After resigning from Khomeini’s cabinet, Dr. Yazdi remained in parliament for a few years. Bazargan died in 1995, and Dr. Yazdi succeeded him at the helm of the FMI, which was officially illegal and had little political clout to champion its goals of democratic reform. When Dr. Yazdi made a bid for the presidency in 2005, he was disqualified by the official election watchdog council, along with other pro-reform candidates.
Dr. Yazdi was outspoken against hard-line President Mahmoud Ahmadinejad’s reelection in 2009 amid street protests over accusations of widespread voter fraud. Dr. Yazdi was detained that year and released from prison in 2011, soon after he reputedly agreed to step down as FMI leader. Months later, the country’s Revolutionary Court sentenced him to eight years in prison for allegedly acting against national security interests.

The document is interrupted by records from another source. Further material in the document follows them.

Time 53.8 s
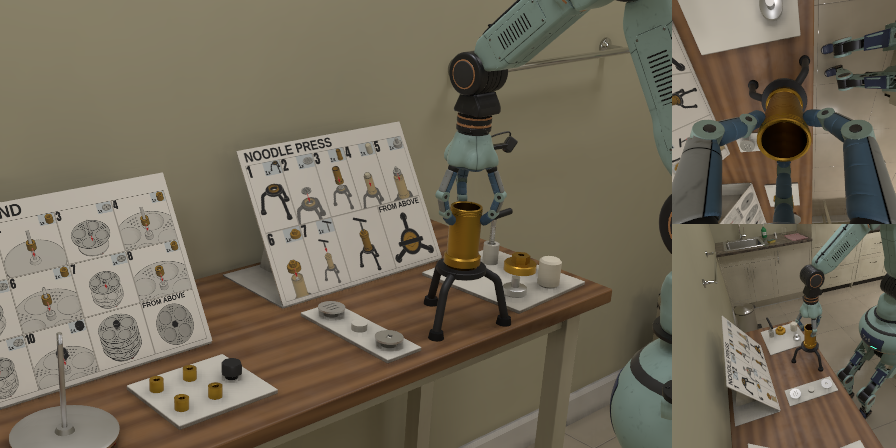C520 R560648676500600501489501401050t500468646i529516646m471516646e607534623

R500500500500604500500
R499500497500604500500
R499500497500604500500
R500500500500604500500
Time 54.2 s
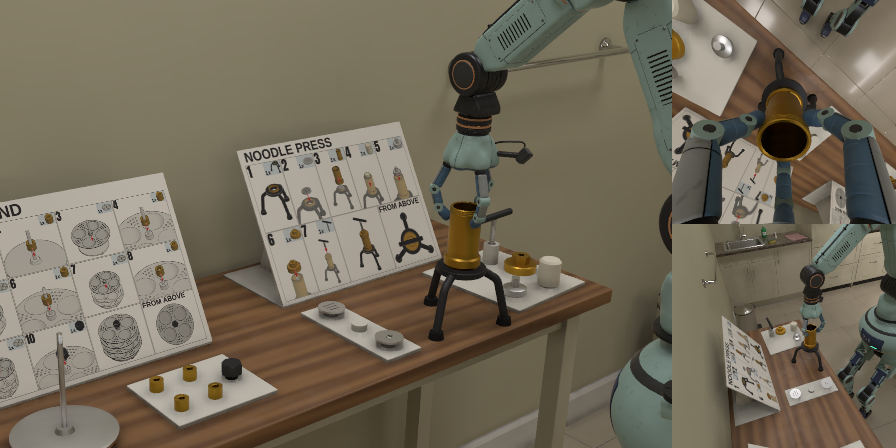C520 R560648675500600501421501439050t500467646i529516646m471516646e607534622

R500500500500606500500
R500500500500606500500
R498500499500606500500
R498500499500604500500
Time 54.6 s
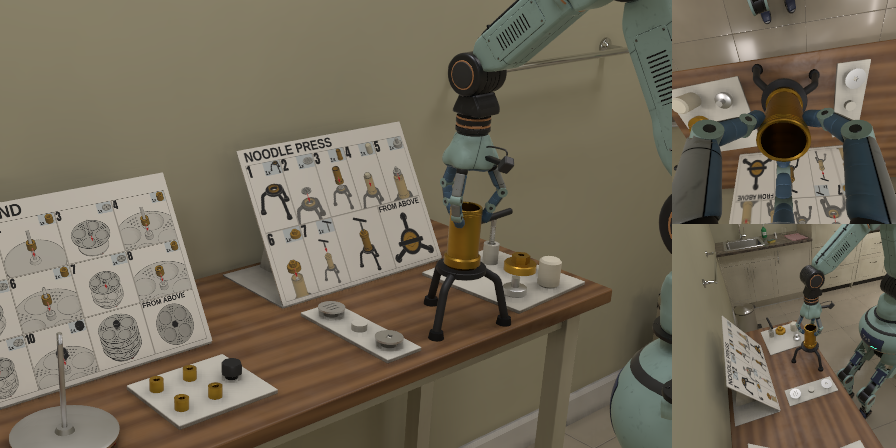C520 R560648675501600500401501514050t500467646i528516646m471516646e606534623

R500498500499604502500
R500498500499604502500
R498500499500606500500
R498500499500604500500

Dr. Yazdi served less than a year in prison but remained under house arrest in Tehran, his niece said. He was allowed to seek treatment in Turkey as his health deteriorated.

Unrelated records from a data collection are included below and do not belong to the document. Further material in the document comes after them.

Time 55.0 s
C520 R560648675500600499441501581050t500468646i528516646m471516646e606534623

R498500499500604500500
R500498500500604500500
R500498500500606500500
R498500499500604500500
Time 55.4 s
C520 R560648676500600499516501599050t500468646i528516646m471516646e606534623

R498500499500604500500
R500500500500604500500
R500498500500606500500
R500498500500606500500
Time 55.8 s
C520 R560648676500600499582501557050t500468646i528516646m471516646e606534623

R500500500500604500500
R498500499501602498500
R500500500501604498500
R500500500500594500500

The son of a prosperous merchant, Dr. Yazdi was born in Qazvin in northwest Iran, on Sept. 26, 1931.
Survivors include his wife, the former Sourour Talieh of Tehran; six children, Khalil Yazdi of Fredericksburg, Va., Sarah Yazdi of Harrisburg, Pa., Lily Yazdi of Izmir, Youseph Yazdi of Ellicott City, Md., Mary Yazdi of Ann Arbor, Mich., and Iman Yazdi of Seattle; 16 grandchildren; and a great-grandchild.
Khomeini died in 1989, and Ayatollah Ali Khamenei was named supreme religious leader. When Dr. Yazdi was arrested in 1997 on specious charges, it was widely seen as a test of powers between deeply conservative and reformist players in government.
“This chapter of our history, the revolutionary chapter, is not concluded,” he told the Times that year. “Nobody can say for sure what will be the conclusion of the 1979 revolution. I don’t have a date, but this will be a democratic society sooner or later.”
He was asked if he thought he was safe expressing such views. “Not very much, but we feel this is our country,” he said, “and no one can claim to be more revolutionary or Islamic than I am. I stay inside the country in order to say these things.”